Fuqua provides just that in “The Magnificent Seven” in the personage of bad guy entrepreneur Bartholomew Bogue (Peter Sarsgaard at his oiliest), who eerily evokes Donald Trump at times in his desire to possess everything around him in the mining town of Rose Creek.  His lust for power drives him to kill off most of the town’s strongest men who could oppose him, including Matthew Cullen (Matt Bomer in a blink-and-you’ll-miss-him performance, a shame), leaving the town comprised of mostly widows and children.  Easy pickings.

Not so fast.  Matthew’s widow Emma (Haley Bennett) realizes that the town needs help from the outside and contacts bounty hunter (although that’s not what he calls himself) Sam Chisholm (Denzel Washington), who asks her if she’s seeking revenge.  She replies that she’s seeking righteousness and then, pausing, says “…but I’ll I take revenge.”

And we’re off.

Chisholm knows that he needs some firepower and first comes across gambler Josh Faraday (Chris Pratt), who, after being asked to join Chisholm, wonders if the task at hand is difficult.  “It’s impossible,” replies Chisholm.  That’s good enough for Faraday.  He’s in.

Eventually Chisholm recruits sharpshooter Goodnight Robicheux (Ethan Hawke), burly tracker Jack Horne (Vincent D’Onofrio), knife expert Billy Rocks (Byung-hun Lee), Comanche Red Harvest  (Martin Sensmeier), and notorious outlaw Vasquez (Manuel Garcia-Rulfo, who’s charismatic as hell).

Washington, Pratt, Hawke and D’Onofrio are all known to us, but Lee, Sensmeier, and Garcia-Rulfo are newcomers, so it would have been extremely satisfying if we had a few more scenes when the Magnificent Seven actually bonded so that we can get to know them better.  We know their skills, but we don’t know them.

Washington is solid as always as the adult in the room.  Pratt does his wise-guy thing beautifully, although I wish he had better one-liners, which he could have knocked out of the park.  To me, though, the most interesting performances come from Hawke as a sharpshooter who has suddenly lost his nerve to pull the trigger, and D’Onofrio, whose normal speaking voice is in the lower registers, adopting a high-pitched voice for his tracker character, which surprisingly works.
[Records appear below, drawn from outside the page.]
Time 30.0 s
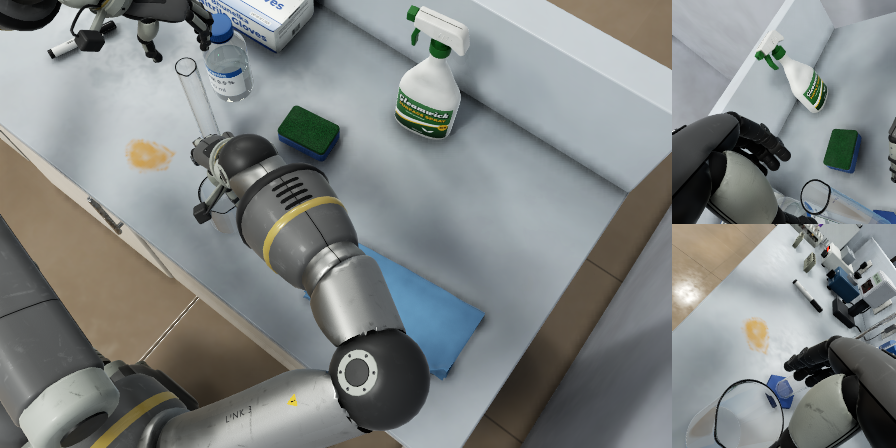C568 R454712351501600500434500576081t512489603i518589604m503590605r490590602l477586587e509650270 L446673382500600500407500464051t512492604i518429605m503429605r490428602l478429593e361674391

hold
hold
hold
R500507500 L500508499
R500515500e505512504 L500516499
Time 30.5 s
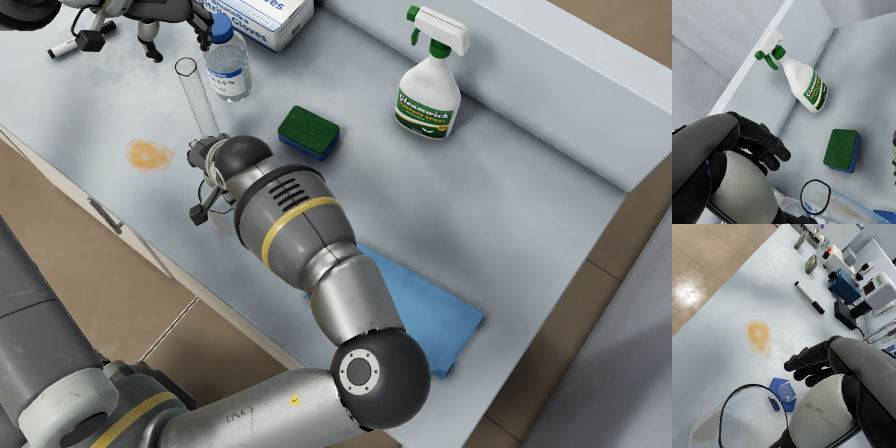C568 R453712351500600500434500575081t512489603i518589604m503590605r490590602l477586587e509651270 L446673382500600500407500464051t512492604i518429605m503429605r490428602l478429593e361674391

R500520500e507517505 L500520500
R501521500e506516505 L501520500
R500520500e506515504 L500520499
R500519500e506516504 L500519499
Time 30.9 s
A word about the music in the film.  Yes, Elmer Bernstein’s iconic theme from the 1960 “Magnificent Seven” is back, although you’ll have to wait until the end of the film to hear it.  (But do stay, because it’s thrilling to hear it on the big screen again.)  The remainder of the score is by composer James Horner (“Titanic”).  Composers usually wait until the film is shot to compose the score so that they can match music to image.  Horner, however, wrote the score entirely after reading the screenplay, and we’re grateful he did, because weeks after completing the score, he tragically died in a plane crash.  As it turns out, “The Magnificent Seven” is one of Horner’s most beautiful scores, a fitting finale.
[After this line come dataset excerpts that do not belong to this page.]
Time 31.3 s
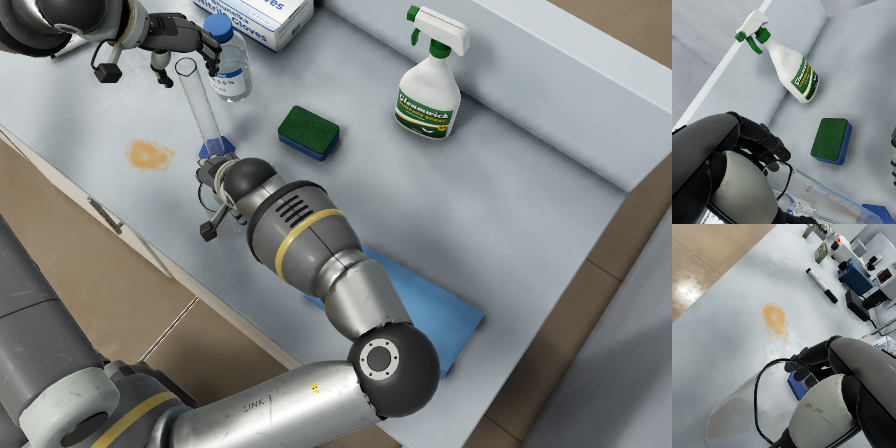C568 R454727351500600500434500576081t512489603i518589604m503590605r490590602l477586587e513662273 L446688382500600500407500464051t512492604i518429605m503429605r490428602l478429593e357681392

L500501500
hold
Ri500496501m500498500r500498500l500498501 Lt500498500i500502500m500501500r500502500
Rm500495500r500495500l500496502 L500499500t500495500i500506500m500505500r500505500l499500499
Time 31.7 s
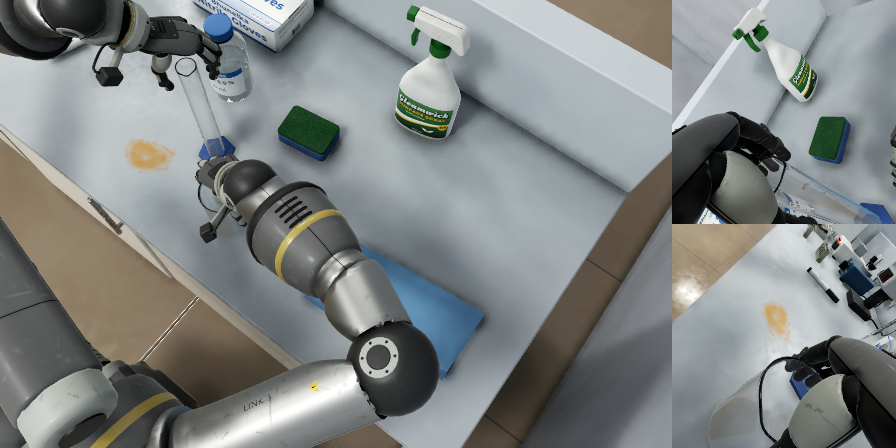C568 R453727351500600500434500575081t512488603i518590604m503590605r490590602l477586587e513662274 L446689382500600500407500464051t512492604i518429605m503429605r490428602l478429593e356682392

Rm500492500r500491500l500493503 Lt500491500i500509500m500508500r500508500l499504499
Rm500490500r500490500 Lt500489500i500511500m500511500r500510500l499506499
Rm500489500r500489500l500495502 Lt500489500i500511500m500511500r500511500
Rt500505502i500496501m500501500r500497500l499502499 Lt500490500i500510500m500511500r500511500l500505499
The problem that I have with “The Magnificent Seven” is the structure of the screenplay, written by Nic Pizzolatto, who created HBO’s “True Detective” (1st season – great, 2nd season – meh) and Richard Wenk, which compresses all of the character material in Act 1, then throws it out the window for Act 2, as the last hour of the film is virtually nothing but shoot-outs.  Believe me, I bow to no man in my love of shoot-outs, but an hour?  What seems like hundreds of “dead” stuntmen lying in the street is not drama to me, but that’s what we’re left with when he leave the cineplex.
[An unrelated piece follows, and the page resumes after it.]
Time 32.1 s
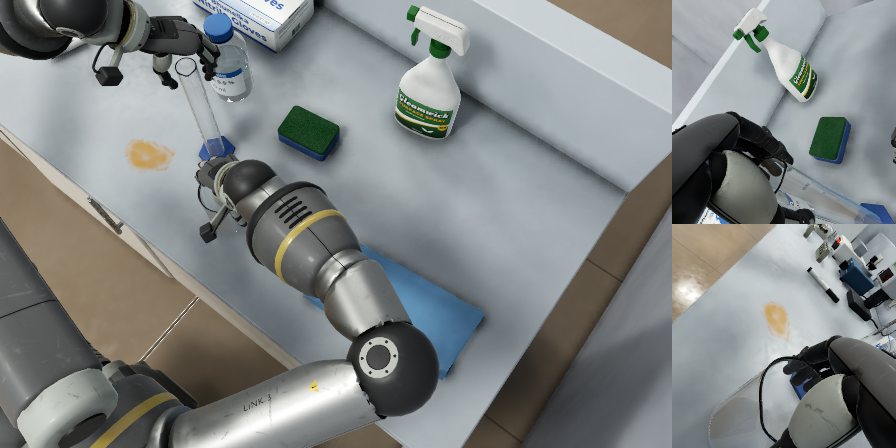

Don’t get me wrong.  “The Magnificent Seven” is a lot of horse-ridin’, cigar-smokin’ and bad-guy-shootin’ fun.  But given the enormous talents of the people involved, I just wish that Fuqua and the screenwriters allowed us a little insight to the Seven, so that when they’re put to the test, we would care more.  With that addition, “The Magnificent Seven” could have lived up to the “magnificent” in its title.